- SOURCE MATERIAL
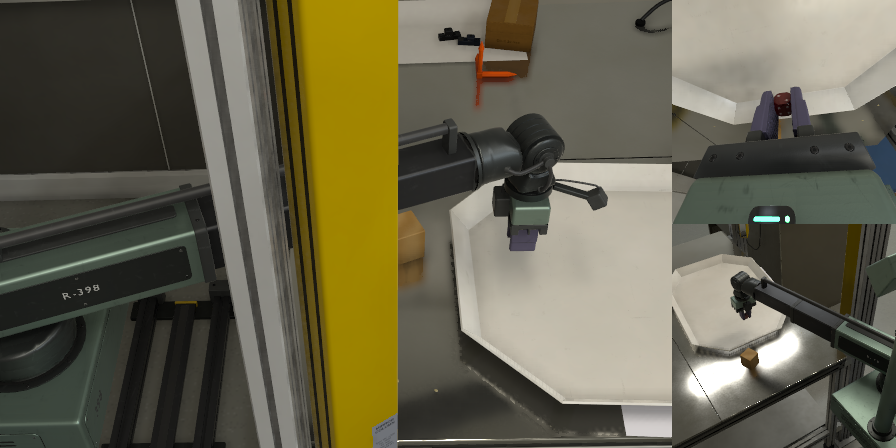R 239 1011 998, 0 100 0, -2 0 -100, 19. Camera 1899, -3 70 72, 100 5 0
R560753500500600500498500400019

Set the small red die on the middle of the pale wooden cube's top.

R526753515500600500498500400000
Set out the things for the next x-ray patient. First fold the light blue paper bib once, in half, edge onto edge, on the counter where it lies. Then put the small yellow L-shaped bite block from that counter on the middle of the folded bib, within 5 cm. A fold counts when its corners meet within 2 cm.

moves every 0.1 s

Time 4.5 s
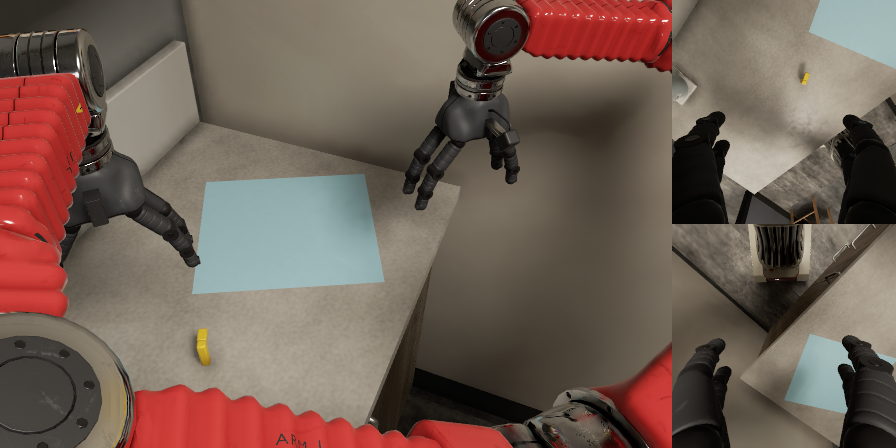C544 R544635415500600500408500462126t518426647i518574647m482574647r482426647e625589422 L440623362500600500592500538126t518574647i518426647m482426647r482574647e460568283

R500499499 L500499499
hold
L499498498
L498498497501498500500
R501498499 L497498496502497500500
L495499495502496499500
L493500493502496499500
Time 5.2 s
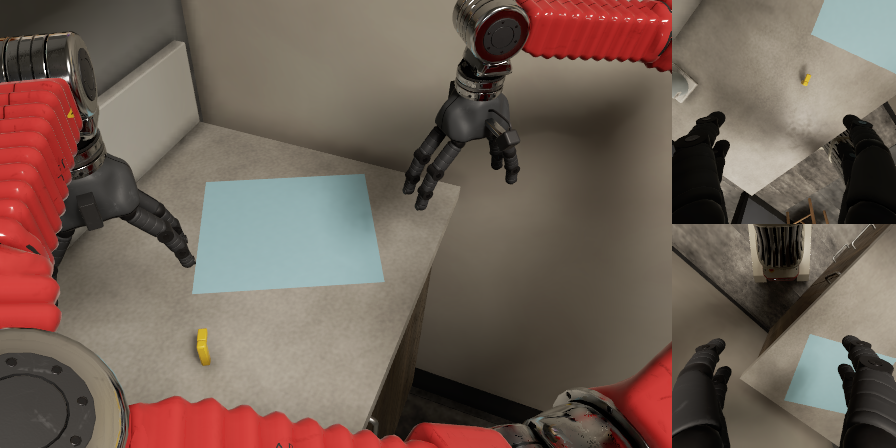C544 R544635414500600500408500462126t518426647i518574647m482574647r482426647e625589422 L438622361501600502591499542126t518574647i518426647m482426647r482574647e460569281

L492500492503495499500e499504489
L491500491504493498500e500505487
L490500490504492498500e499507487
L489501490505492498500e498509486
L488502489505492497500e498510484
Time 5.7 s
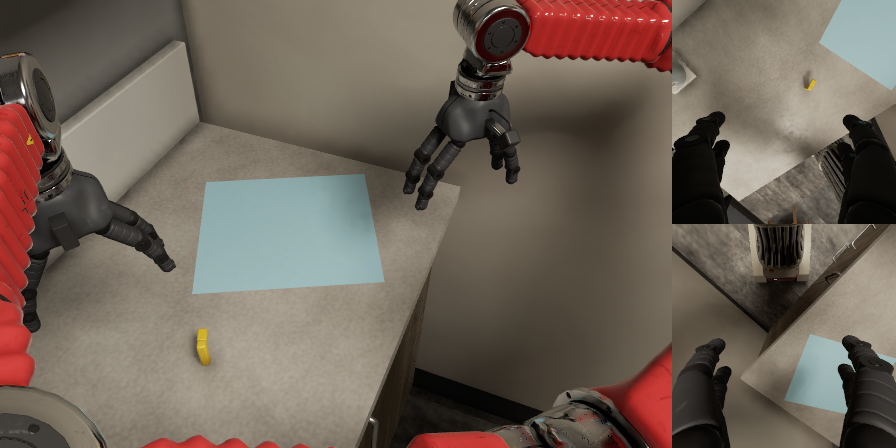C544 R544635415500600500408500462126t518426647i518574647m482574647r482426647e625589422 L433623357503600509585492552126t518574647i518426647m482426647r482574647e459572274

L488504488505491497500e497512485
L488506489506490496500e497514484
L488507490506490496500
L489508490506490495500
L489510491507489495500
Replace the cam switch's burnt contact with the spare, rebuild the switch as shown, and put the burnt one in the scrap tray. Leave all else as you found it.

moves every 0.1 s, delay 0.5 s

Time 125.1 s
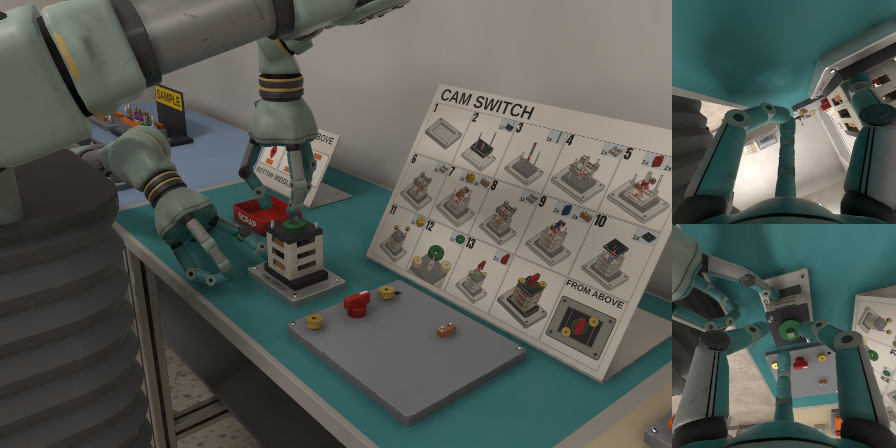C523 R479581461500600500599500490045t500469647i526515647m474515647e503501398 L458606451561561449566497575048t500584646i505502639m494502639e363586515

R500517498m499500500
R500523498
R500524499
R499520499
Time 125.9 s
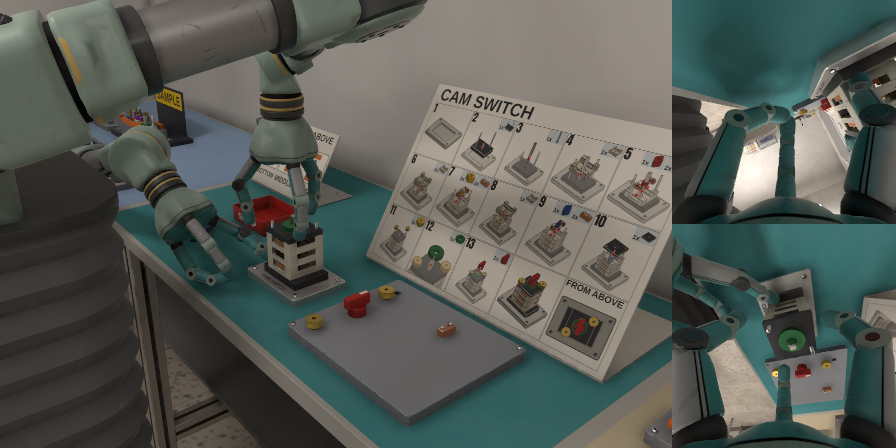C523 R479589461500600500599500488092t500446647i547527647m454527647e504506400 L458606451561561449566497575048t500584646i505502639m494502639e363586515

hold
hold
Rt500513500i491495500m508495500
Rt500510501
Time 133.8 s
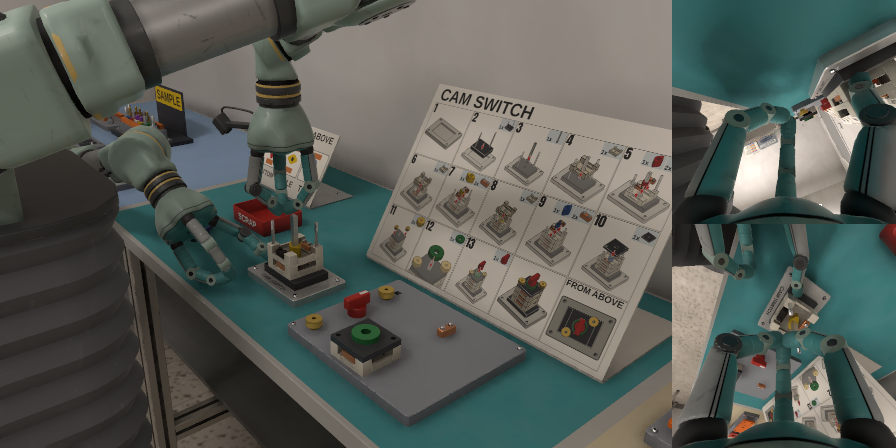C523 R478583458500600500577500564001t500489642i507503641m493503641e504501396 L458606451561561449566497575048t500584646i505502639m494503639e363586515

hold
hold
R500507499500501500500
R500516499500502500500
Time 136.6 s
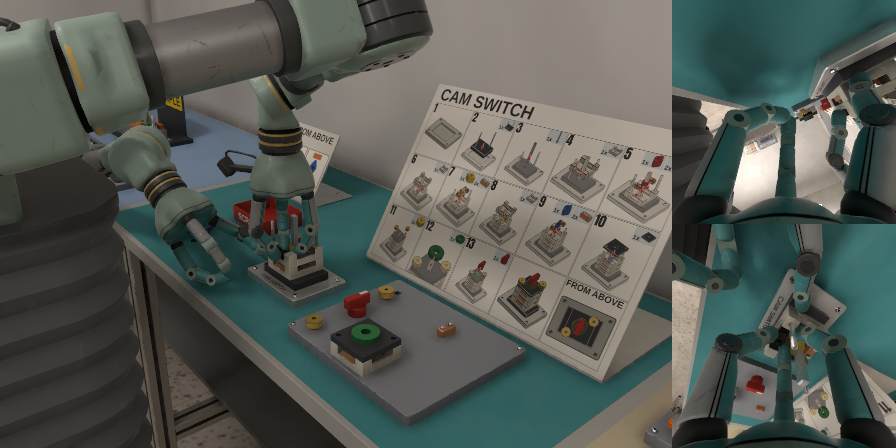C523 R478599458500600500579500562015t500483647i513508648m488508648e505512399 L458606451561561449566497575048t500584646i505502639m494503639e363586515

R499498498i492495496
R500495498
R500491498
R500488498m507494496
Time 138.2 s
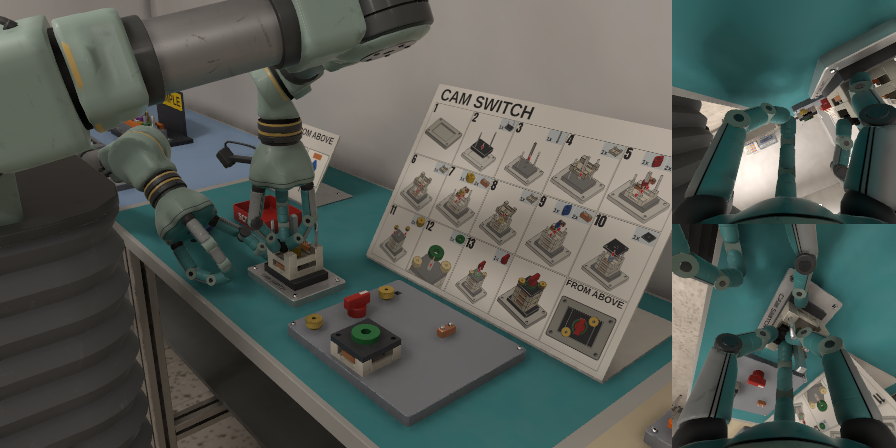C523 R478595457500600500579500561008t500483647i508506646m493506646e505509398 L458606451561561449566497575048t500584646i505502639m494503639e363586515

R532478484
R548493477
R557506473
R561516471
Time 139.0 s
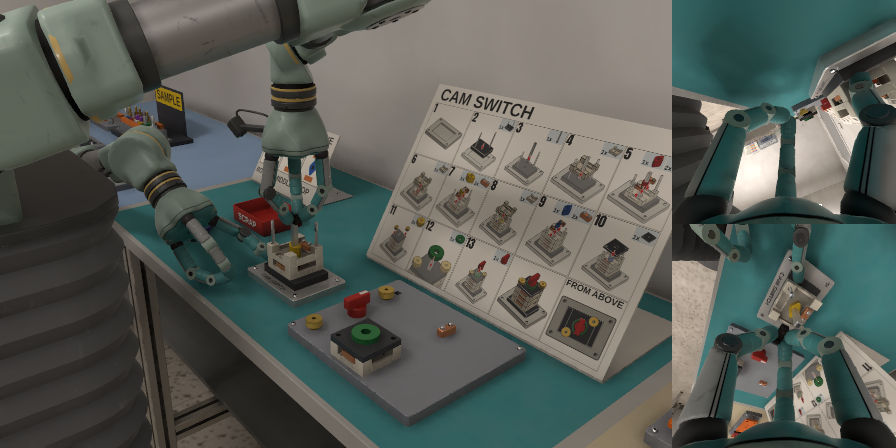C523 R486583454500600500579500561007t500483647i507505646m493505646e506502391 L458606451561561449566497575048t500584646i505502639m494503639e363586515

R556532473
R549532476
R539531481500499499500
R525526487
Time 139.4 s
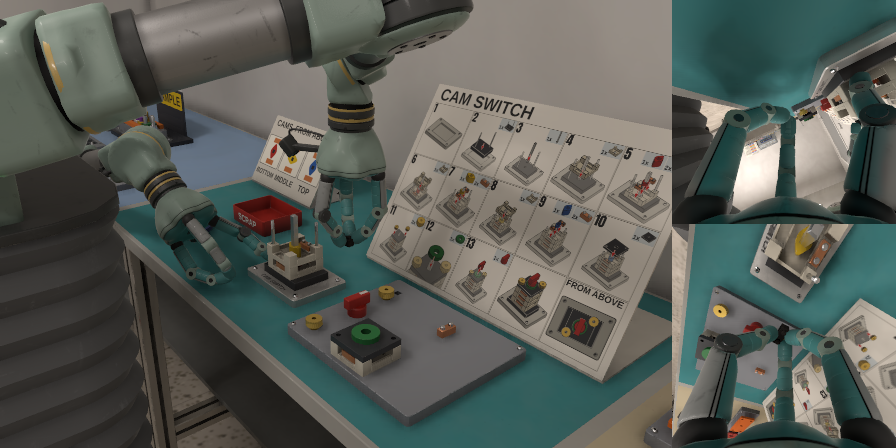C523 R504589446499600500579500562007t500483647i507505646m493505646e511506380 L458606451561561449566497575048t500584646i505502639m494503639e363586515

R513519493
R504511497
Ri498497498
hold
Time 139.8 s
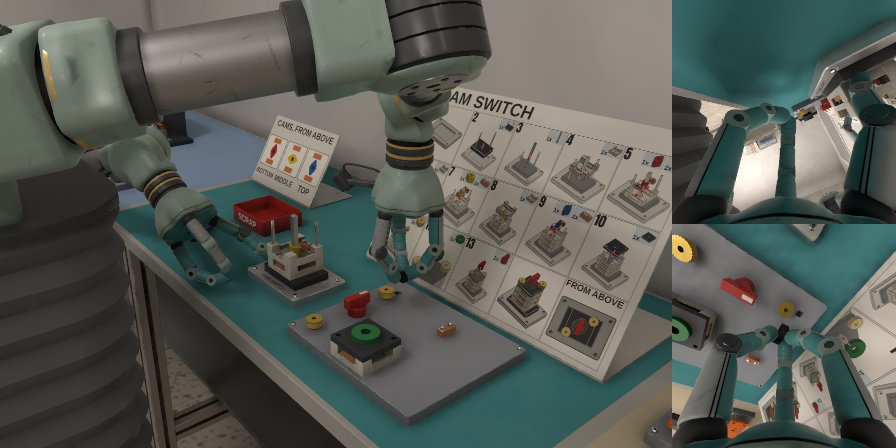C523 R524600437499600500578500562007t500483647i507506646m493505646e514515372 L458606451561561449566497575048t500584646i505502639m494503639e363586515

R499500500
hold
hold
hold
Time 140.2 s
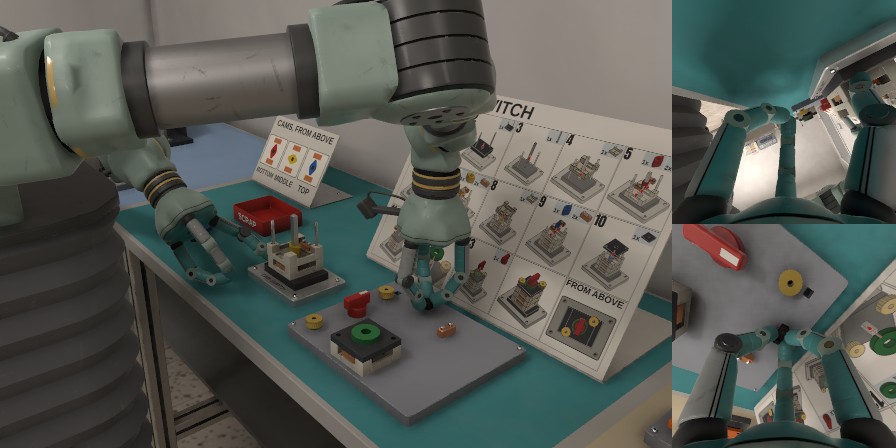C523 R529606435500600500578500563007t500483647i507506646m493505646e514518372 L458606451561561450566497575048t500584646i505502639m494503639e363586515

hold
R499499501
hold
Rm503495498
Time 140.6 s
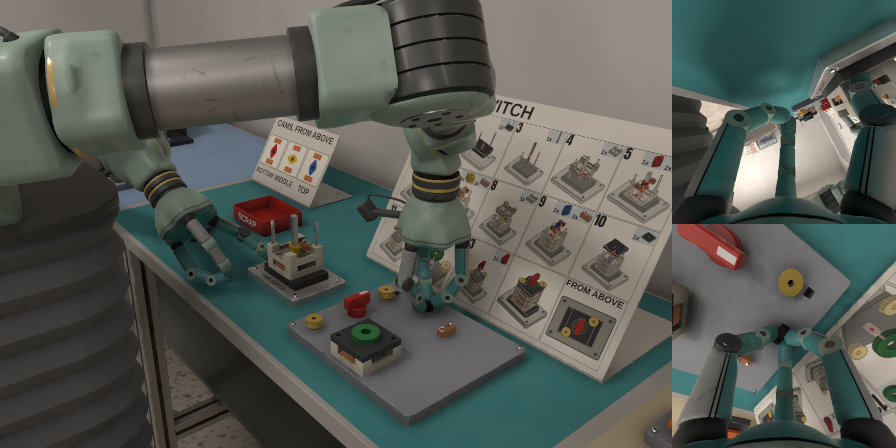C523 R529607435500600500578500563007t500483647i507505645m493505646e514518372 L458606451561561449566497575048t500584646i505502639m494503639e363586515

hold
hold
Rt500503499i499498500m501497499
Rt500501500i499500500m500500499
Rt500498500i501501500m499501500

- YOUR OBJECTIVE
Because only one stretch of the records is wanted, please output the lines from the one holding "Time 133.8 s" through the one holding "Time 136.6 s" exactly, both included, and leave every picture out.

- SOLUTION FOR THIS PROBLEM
Time 133.8 s
C523 R478583458500600500577500564001t500489642i507503641m493503641e504501396 L458606451561561449566497575048t500584646i505502639m494503639e363586515

hold
hold
R500507499500501500500
R500516499500502500500
Time 136.6 s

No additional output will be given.